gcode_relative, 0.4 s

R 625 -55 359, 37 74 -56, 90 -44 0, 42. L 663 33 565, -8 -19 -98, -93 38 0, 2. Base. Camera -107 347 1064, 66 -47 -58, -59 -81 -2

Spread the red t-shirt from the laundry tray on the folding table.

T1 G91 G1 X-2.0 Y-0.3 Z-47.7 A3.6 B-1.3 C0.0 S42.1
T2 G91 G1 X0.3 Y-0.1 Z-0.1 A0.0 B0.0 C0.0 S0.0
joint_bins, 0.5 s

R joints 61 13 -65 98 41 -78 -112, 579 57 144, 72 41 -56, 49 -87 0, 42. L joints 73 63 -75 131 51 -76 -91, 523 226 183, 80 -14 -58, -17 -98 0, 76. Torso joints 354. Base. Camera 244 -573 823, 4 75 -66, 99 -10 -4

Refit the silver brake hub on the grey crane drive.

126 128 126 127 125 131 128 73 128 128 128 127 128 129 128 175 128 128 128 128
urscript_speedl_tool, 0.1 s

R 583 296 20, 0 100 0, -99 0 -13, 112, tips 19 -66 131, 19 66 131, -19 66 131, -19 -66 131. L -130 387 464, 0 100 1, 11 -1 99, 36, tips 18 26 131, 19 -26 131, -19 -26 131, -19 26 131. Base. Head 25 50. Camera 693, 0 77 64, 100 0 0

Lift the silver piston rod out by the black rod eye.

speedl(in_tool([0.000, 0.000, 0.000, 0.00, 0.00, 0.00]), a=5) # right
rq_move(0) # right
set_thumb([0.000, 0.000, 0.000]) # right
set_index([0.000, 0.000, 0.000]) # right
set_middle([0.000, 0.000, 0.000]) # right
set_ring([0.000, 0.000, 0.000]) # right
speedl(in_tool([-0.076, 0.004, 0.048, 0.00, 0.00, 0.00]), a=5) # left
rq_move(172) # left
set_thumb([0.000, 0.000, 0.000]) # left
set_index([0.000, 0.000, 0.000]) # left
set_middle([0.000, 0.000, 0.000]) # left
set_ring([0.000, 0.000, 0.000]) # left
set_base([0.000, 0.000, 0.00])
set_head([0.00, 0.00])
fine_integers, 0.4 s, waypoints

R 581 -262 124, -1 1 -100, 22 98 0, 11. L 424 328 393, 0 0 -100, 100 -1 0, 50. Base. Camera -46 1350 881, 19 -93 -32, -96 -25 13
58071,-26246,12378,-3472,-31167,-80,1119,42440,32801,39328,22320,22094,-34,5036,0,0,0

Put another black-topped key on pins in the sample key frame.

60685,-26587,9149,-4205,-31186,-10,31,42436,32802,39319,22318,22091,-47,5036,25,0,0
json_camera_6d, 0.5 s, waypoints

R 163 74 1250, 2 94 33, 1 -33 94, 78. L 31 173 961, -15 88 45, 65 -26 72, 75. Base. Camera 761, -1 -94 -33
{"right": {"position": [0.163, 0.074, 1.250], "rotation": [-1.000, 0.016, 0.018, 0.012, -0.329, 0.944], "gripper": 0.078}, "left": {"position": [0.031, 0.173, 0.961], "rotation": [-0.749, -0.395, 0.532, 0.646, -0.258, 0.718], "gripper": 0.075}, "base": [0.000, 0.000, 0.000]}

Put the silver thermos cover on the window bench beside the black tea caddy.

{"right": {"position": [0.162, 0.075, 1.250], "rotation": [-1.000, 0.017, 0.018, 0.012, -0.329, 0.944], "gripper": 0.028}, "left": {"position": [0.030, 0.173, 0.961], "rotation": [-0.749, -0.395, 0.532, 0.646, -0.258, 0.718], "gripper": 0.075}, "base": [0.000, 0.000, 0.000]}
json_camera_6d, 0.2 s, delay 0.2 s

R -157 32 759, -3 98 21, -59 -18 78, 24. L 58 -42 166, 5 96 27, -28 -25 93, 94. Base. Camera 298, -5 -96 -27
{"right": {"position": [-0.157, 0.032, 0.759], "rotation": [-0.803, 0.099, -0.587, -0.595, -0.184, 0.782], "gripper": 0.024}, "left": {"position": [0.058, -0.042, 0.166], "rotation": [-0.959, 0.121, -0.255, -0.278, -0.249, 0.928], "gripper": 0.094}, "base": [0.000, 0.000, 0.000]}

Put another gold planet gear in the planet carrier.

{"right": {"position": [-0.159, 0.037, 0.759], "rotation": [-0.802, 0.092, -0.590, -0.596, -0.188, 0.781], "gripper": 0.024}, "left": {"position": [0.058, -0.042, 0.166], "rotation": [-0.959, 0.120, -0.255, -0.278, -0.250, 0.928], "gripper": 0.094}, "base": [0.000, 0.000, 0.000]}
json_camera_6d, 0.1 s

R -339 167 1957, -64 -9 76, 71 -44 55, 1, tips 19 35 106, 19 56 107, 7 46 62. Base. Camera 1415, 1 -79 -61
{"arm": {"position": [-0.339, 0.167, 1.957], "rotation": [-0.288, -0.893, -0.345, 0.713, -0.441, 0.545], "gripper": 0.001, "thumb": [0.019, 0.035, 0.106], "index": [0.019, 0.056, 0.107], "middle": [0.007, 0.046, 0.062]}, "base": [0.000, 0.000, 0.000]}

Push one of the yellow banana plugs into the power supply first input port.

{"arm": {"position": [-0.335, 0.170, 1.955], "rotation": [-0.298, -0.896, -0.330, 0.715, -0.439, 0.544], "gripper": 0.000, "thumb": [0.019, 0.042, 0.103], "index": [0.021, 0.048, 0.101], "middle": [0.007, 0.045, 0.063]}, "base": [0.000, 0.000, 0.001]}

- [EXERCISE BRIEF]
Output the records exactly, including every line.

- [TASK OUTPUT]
gcode_relative, 0.4 s

R 625 -55 359, 37 74 -56, 90 -44 0, 42. L 663 33 565, -8 -19 -98, -93 38 0, 2. Base. Camera -107 347 1064, 66 -47 -58, -59 -81 -2

Spread the red t-shirt from the laundry tray on the folding table.

T1 G91 G1 X-2.0 Y-0.3 Z-47.7 A3.6 B-1.3 C0.0 S42.1
T2 G91 G1 X0.3 Y-0.1 Z-0.1 A0.0 B0.0 C0.0 S0.0
joint_bins, 0.5 s

R joints 61 13 -65 98 41 -78 -112, 579 57 144, 72 41 -56, 49 -87 0, 42. L joints 73 63 -75 131 51 -76 -91, 523 226 183, 80 -14 -58, -17 -98 0, 76. Torso joints 354. Base. Camera 244 -573 823, 4 75 -66, 99 -10 -4

Refit the silver brake hub on the grey crane drive.

126 128 126 127 125 131 128 73 128 128 128 127 128 129 128 175 128 128 128 128
urscript_speedl_tool, 0.1 s

R 583 296 20, 0 100 0, -99 0 -13, 112, tips 19 -66 131, 19 66 131, -19 66 131, -19 -66 131. L -130 387 464, 0 100 1, 11 -1 99, 36, tips 18 26 131, 19 -26 131, -19 -26 131, -19 26 131. Base. Head 25 50. Camera 693, 0 77 64, 100 0 0

Lift the silver piston rod out by the black rod eye.

speedl(in_tool([0.000, 0.000, 0.000, 0.00, 0.00, 0.00]), a=5) # right
rq_move(0) # right
set_thumb([0.000, 0.000, 0.000]) # right
set_index([0.000, 0.000, 0.000]) # right
set_middle([0.000, 0.000, 0.000]) # right
set_ring([0.000, 0.000, 0.000]) # right
speedl(in_tool([-0.076, 0.004, 0.048, 0.00, 0.00, 0.00]), a=5) # left
rq_move(172) # left
set_thumb([0.000, 0.000, 0.000]) # left
set_index([0.000, 0.000, 0.000]) # left
set_middle([0.000, 0.000, 0.000]) # left
set_ring([0.000, 0.000, 0.000]) # left
set_base([0.000, 0.000, 0.00])
set_head([0.00, 0.00])
fine_integers, 0.4 s, waypoints

R 581 -262 124, -1 1 -100, 22 98 0, 11. L 424 328 393, 0 0 -100, 100 -1 0, 50. Base. Camera -46 1350 881, 19 -93 -32, -96 -25 13
58071,-26246,12378,-3472,-31167,-80,1119,42440,32801,39328,22320,22094,-34,5036,0,0,0

Put another black-topped key on pins in the sample key frame.

60685,-26587,9149,-4205,-31186,-10,31,42436,32802,39319,22318,22091,-47,5036,25,0,0
json_camera_6d, 0.5 s, waypoints

R 163 74 1250, 2 94 33, 1 -33 94, 78. L 31 173 961, -15 88 45, 65 -26 72, 75. Base. Camera 761, -1 -94 -33
{"right": {"position": [0.163, 0.074, 1.250], "rotation": [-1.000, 0.016, 0.018, 0.012, -0.329, 0.944], "gripper": 0.078}, "left": {"position": [0.031, 0.173, 0.961], "rotation": [-0.749, -0.395, 0.532, 0.646, -0.258, 0.718], "gripper": 0.075}, "base": [0.000, 0.000, 0.000]}

Put the silver thermos cover on the window bench beside the black tea caddy.

{"right": {"position": [0.162, 0.075, 1.250], "rotation": [-1.000, 0.017, 0.018, 0.012, -0.329, 0.944], "gripper": 0.028}, "left": {"position": [0.030, 0.173, 0.961], "rotation": [-0.749, -0.395, 0.532, 0.646, -0.258, 0.718], "gripper": 0.075}, "base": [0.000, 0.000, 0.000]}
json_camera_6d, 0.2 s, delay 0.2 s

R -157 32 759, -3 98 21, -59 -18 78, 24. L 58 -42 166, 5 96 27, -28 -25 93, 94. Base. Camera 298, -5 -96 -27
{"right": {"position": [-0.157, 0.032, 0.759], "rotation": [-0.803, 0.099, -0.587, -0.595, -0.184, 0.782], "gripper": 0.024}, "left": {"position": [0.058, -0.042, 0.166], "rotation": [-0.959, 0.121, -0.255, -0.278, -0.249, 0.928], "gripper": 0.094}, "base": [0.000, 0.000, 0.000]}

Put another gold planet gear in the planet carrier.

{"right": {"position": [-0.159, 0.037, 0.759], "rotation": [-0.802, 0.092, -0.590, -0.596, -0.188, 0.781], "gripper": 0.024}, "left": {"position": [0.058, -0.042, 0.166], "rotation": [-0.959, 0.120, -0.255, -0.278, -0.250, 0.928], "gripper": 0.094}, "base": [0.000, 0.000, 0.000]}
json_camera_6d, 0.1 s

R -339 167 1957, -64 -9 76, 71 -44 55, 1, tips 19 35 106, 19 56 107, 7 46 62. Base. Camera 1415, 1 -79 -61
{"arm": {"position": [-0.339, 0.167, 1.957], "rotation": [-0.288, -0.893, -0.345, 0.713, -0.441, 0.545], "gripper": 0.001, "thumb": [0.019, 0.035, 0.106], "index": [0.019, 0.056, 0.107], "middle": [0.007, 0.046, 0.062]}, "base": [0.000, 0.000, 0.000]}

Push one of the yellow banana plugs into the power supply first input port.

{"arm": {"position": [-0.335, 0.170, 1.955], "rotation": [-0.298, -0.896, -0.330, 0.715, -0.439, 0.544], "gripper": 0.000, "thumb": [0.019, 0.042, 0.103], "index": [0.021, 0.048, 0.101], "middle": [0.007, 0.045, 0.063]}, "base": [0.000, 0.000, 0.001]}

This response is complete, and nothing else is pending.